Spectroscopic Studies Confirm Creation of Metalloenzyme with Novel Catalytic Functions
By Amy LairdMedia Inquiries
- Associate Dean for Communications, MCS
Enzymes are nature’s catalysts. They control chemical reactions with exquisite precision and speed, something that chemists strive—but often fail—to do with catalysts they create in the lab. In new research, a team of chemists from Johns Hopkins University, Carnegie Mellon University, and the Universitat de Girona bridged the worlds of biology and synthetic chemistry to harness the power of a metal-containing enzyme to perform a chemical synthesis that is faster, more enantioselective and more sustainable than the current synthetic approach.
The research results, published in Science, show how a naturally-occurring, nonheme iron-containing enzyme can be reconfigured to catalyze an azidation reaction. Azidation reactions are widely used in organic synthesis to create organoazides, a class of compounds found in a variety of biologically active pharmaceuticals.
“For nonheme enzymes, this is only the start,” said Associate Professor of Chemistry Yisong (Alex) Guo. “This study is one of the first to show that we can convert nonheme iron-containing enzymes to do this type of radical-initiated azide transfer chemistry.”

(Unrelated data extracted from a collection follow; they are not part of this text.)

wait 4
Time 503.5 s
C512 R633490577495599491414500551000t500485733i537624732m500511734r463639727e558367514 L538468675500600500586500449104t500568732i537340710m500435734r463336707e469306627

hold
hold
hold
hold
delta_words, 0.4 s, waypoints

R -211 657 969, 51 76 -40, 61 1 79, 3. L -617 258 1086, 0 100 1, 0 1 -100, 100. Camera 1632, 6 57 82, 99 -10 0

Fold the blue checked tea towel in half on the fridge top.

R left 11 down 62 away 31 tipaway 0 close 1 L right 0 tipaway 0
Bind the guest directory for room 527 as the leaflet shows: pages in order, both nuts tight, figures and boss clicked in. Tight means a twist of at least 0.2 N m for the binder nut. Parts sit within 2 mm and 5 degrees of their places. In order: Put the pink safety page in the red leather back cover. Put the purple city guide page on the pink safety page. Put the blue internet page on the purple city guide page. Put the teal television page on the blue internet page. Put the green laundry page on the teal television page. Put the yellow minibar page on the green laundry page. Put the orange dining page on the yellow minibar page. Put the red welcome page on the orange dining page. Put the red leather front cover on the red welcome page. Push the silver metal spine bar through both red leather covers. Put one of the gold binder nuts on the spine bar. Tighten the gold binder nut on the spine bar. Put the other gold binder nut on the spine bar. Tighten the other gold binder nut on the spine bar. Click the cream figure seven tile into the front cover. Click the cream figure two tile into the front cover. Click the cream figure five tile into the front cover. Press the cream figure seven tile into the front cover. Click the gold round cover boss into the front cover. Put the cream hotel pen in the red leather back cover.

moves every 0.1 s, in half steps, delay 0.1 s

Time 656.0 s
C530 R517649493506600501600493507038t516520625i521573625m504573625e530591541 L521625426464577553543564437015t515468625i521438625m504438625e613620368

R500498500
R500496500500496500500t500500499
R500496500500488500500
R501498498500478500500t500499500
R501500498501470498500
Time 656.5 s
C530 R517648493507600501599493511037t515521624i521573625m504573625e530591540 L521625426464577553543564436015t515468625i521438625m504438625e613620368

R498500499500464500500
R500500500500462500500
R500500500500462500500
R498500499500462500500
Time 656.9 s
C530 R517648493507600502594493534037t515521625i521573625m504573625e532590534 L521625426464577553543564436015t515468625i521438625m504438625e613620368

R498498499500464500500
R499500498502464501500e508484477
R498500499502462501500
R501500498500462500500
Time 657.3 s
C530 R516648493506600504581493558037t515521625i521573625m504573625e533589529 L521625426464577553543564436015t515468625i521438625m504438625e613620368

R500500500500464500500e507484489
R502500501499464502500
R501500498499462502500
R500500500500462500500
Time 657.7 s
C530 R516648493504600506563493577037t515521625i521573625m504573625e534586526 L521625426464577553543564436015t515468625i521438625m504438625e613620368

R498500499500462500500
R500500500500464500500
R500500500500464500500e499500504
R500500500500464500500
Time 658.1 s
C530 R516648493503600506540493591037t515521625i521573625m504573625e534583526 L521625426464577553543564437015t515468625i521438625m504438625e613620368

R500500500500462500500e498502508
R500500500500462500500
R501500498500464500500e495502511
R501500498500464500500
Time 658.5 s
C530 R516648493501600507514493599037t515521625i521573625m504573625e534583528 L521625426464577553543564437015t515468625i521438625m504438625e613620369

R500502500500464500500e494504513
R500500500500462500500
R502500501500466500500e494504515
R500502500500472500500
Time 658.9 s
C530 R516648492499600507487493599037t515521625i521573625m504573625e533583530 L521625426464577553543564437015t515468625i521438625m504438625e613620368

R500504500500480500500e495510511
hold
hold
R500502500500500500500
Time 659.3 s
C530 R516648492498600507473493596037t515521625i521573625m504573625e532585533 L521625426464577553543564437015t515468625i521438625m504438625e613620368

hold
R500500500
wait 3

Azides (N3-) are used in a wide variety of organic reactions, including the development of many pharmaceutical compounds. But current synthetic approaches for azide installation are often hazardous, have low efficiency, and depend on toxic reagents and solvents. And, key to drug development, the current synthetic reaction cannot efficiently control which of the two possible enantiomers of the azidation product (a right-handed or left-handed configuration of the molecule) is created. Enantiomers have the same molecular formula, but their three-dimensional structures are mirror images of each other. Often only one configuration has the expected therapeutic effect, and, in some cases, the other may be harmful.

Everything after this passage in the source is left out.